Dancing with the Disco Dingo

Didn’t have to reach too far for that title! 🙂

Time for the spring sports update! After a record-setting season (winning 62 games and the President’s Trophy for the first time in franchise history), the Lightning imploded and got swept out of the first round of the Stanley Cup Playoffs in embarrassing fashion by the Columbus Blue Jackets. Ugh. No Cavs (or even Lebron!) in the NBA playoffs this year, so I’m not watching any basketball. That leaves just baseball: at 14-5, the Rays have the best record in baseball three weeks into the season while the Indians were off to a slow start but are still above .500 at 11-7.

What else? Oh right, it’s mid-April which means it’s time for the latest Ubuntu release, 19.04 Disco Dingo.

Unlike the past few upgrades (like back in October) I had a few issues with this one! The actual process of running do-release-upgrade was fine (download the new packages, execute the reconfiguration, re-apply customizations to affected configuration files, reboot the server, etc.). But it was after the reboot I started having problems.

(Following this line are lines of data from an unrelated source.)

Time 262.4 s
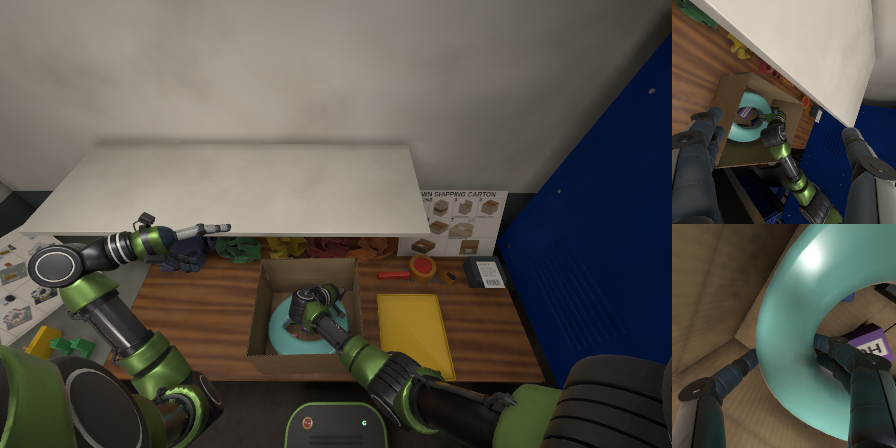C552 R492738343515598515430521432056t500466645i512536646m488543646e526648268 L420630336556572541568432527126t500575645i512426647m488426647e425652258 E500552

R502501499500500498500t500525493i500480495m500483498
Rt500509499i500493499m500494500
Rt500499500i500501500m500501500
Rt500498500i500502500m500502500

First, my text-only console boot wasn’t working. I’ve said I run Ubuntu on a “headless” server but I actually have an old monitor hooked up to it in the closet for emergencies. Watching the server boot, I realized the display was now showing a graphical login screen instead of the text version. Worse, I couldn’t log in via the graphical screen, it kept saying “failed to start session.” Luckily I could still SSH in and poke around. First, I re-applied my changes to /etc/default/grub:

GRUB_CMDLINE_LINUX="text ipv6.disable=1 net.ifnames=0"

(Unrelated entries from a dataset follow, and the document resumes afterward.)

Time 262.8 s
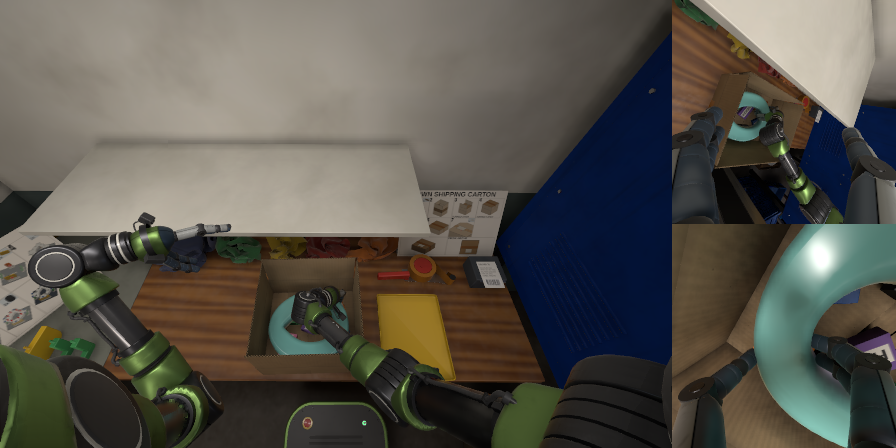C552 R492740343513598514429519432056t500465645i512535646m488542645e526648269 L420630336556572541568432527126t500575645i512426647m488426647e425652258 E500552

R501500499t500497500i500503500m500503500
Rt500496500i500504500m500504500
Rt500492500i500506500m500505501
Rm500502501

But even after update-grub I was still getting the graphical login screen. After some Google searching, doing a sudo systemctl set-default multi-user.target finally seemed to fix it.

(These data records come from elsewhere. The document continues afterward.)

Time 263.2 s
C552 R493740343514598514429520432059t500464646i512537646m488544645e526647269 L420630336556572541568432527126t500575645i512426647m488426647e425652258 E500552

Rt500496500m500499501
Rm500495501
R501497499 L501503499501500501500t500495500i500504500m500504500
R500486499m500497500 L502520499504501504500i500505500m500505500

Next, I kept getting disconnected from the server and then couldn’t reconnect. I figured out the server was going to sleep/suspend mode! But even after waking it up (by pressing the power button on the NUC, which was flashing orange) I could not get it to reconnect to the network so I had to completely reboot. I tracked this problem down to NetworkManager. I determined that a bunch of extra packages were installed that I don’t need on a server, like network-manager and modemmanager. So I apt-get removed‘ed them and that fixed the sleep problem.

I do occasionally use VNC so I can run graphical apps like calibre or kmttg. After the upgrade, I could run vncserver (which apparently now uses Xtigervnc) but could not connect to it from my client. I tracked this down to the -localhost parameter. In /etc/vnc.conf it says localhost="no" is the default, but apparently it’s not so I had to explicitly set that. Then I was able to connect from tightvnc.

Finally, the upgrade included a new version of rsync (3.1.3). I’ve been sticking with 3.1.1 since 2017 due to a problem it was causing with my SpiderOak backups. Something changed between 3.1.1 and 3.1.2 that was tricking SpiderOak into thinking every file rsync “touched” during a compare was changed, regardless of if it was or not. Rolling back to 3.1.1 resolved that issue so I’ve been holding back the rsync package. The upgrade forced me to install the latest version so I’m going to see if the problem still exists. If it does, I’ll roll back again.

So phew, that was a “fun” upgrade. I also noticed I’m now running the latest 5.0 version of the Linux kernel, so that’s cool:

$ lsb_release -a
Distributor ID: Ubuntu
Description: Ubuntu 19.04
Release: 19.04
Codename: disco

$ uname -r

See you back here in October for 19.10!